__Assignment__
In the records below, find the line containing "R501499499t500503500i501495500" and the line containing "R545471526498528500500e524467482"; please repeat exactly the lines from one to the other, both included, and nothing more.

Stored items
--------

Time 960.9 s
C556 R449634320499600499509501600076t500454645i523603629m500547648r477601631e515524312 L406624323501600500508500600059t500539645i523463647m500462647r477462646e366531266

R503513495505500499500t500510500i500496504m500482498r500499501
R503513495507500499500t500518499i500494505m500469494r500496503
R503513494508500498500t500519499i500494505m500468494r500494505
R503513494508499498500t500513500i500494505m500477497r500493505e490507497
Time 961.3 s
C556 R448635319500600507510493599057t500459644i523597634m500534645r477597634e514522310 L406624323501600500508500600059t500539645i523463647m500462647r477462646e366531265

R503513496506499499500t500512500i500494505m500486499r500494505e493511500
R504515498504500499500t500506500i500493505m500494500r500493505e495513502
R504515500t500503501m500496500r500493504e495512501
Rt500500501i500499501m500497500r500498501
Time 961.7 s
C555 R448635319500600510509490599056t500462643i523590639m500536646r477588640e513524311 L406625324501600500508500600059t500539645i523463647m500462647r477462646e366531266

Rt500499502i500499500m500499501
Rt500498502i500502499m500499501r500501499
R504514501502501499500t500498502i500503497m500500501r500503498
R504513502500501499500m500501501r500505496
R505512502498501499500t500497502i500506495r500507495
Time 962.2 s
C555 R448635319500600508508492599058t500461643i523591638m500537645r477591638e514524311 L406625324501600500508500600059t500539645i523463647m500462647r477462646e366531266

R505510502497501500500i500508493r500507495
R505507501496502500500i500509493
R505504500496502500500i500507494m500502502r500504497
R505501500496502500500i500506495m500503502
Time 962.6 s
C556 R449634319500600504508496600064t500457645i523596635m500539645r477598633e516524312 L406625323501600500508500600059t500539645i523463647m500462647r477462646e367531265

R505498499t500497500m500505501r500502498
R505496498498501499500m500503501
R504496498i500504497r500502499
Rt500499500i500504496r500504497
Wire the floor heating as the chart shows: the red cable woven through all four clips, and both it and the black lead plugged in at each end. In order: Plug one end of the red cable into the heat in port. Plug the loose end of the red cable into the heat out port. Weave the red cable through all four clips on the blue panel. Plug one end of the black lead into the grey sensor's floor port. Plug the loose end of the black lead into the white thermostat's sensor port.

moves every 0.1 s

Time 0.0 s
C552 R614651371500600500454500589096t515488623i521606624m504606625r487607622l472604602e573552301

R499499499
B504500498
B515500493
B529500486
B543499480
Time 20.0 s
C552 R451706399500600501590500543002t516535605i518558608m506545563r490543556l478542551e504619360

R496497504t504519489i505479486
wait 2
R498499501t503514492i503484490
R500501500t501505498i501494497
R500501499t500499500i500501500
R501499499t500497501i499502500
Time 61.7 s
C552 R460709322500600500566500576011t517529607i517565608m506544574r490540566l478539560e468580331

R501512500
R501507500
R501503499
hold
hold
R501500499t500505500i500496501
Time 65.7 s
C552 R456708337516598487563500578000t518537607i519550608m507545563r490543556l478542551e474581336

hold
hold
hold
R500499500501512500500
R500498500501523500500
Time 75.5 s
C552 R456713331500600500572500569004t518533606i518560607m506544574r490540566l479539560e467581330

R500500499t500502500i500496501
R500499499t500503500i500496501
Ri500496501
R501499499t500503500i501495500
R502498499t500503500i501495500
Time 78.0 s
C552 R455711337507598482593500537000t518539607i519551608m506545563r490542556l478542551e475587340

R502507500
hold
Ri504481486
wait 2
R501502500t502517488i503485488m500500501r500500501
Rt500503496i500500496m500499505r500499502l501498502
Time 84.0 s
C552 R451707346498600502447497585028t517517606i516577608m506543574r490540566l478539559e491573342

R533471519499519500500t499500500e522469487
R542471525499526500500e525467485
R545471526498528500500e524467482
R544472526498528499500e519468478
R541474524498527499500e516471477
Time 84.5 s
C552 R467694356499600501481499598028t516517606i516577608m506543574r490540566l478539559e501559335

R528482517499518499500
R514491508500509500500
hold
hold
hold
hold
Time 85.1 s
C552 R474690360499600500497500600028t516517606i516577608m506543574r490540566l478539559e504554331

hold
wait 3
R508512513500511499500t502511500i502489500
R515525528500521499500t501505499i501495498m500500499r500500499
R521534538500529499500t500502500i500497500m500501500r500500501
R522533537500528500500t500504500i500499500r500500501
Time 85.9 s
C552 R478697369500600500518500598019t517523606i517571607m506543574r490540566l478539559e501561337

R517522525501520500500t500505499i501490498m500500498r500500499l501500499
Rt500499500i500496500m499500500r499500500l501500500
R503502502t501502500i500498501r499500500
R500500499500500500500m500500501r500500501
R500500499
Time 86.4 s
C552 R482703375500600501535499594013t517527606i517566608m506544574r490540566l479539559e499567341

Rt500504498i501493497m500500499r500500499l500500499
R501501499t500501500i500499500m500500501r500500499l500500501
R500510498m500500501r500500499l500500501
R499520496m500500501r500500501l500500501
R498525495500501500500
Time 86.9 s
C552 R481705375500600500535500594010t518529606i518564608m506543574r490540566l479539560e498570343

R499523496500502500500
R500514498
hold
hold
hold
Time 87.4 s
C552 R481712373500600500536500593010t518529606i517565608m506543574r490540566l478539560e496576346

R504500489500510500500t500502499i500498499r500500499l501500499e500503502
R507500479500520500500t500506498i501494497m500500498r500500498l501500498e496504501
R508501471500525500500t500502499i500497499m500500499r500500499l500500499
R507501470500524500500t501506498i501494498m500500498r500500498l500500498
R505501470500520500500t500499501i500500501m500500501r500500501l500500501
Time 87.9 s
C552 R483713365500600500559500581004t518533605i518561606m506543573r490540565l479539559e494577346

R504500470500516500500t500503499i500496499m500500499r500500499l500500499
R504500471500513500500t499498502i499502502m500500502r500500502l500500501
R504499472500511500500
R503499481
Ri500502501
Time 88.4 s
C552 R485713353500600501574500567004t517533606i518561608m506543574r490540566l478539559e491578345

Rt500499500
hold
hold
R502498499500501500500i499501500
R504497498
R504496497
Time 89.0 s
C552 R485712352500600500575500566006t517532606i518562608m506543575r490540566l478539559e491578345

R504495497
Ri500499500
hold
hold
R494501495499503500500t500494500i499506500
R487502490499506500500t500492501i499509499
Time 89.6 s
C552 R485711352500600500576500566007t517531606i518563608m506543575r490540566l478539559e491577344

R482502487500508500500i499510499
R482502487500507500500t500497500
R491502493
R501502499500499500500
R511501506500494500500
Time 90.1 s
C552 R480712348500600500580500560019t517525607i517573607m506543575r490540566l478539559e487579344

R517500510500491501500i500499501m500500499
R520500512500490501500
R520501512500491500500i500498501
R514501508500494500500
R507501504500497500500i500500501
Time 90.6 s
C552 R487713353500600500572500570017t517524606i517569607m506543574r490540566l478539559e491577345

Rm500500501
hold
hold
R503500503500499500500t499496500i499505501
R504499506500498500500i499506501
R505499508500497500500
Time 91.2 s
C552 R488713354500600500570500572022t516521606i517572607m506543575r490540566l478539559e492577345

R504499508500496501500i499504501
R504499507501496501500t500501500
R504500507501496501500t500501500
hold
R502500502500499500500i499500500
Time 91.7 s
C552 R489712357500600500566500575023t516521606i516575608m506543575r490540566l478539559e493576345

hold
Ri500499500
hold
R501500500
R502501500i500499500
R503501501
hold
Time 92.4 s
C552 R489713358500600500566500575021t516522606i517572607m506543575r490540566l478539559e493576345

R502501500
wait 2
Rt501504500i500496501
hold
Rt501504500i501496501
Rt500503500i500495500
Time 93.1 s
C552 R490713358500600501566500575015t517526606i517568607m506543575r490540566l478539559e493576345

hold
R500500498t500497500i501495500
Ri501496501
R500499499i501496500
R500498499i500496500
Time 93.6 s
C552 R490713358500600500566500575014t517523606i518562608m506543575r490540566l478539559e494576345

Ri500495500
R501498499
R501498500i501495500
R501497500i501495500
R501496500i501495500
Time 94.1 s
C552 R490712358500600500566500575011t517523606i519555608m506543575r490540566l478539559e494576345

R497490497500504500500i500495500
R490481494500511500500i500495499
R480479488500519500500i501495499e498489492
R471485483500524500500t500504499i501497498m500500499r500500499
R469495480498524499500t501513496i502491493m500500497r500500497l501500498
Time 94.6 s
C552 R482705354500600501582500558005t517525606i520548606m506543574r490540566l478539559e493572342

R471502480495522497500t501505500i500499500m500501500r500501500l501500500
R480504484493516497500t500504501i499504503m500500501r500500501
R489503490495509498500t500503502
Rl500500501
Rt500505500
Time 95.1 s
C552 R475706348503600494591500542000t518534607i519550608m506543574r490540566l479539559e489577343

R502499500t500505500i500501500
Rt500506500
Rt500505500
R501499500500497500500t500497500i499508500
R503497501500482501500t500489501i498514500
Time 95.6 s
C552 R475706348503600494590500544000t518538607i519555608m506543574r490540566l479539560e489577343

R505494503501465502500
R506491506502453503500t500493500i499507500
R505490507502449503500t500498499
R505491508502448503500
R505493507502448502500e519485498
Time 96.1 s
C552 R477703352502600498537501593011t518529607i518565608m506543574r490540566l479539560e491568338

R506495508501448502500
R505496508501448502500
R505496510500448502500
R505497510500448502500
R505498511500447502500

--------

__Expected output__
R501499499t500503500i501495500
R502498499t500503500i501495500
Time 78.0 s
C552 R455711337507598482593500537000t518539607i519551608m506545563r490542556l478542551e475587340

R502507500
hold
Ri504481486
wait 2
R501502500t502517488i503485488m500500501r500500501
Rt500503496i500500496m500499505r500499502l501498502
Time 84.0 s
C552 R451707346498600502447497585028t517517606i516577608m506543574r490540566l478539559e491573342

R533471519499519500500t499500500e522469487
R542471525499526500500e525467485
R545471526498528500500e524467482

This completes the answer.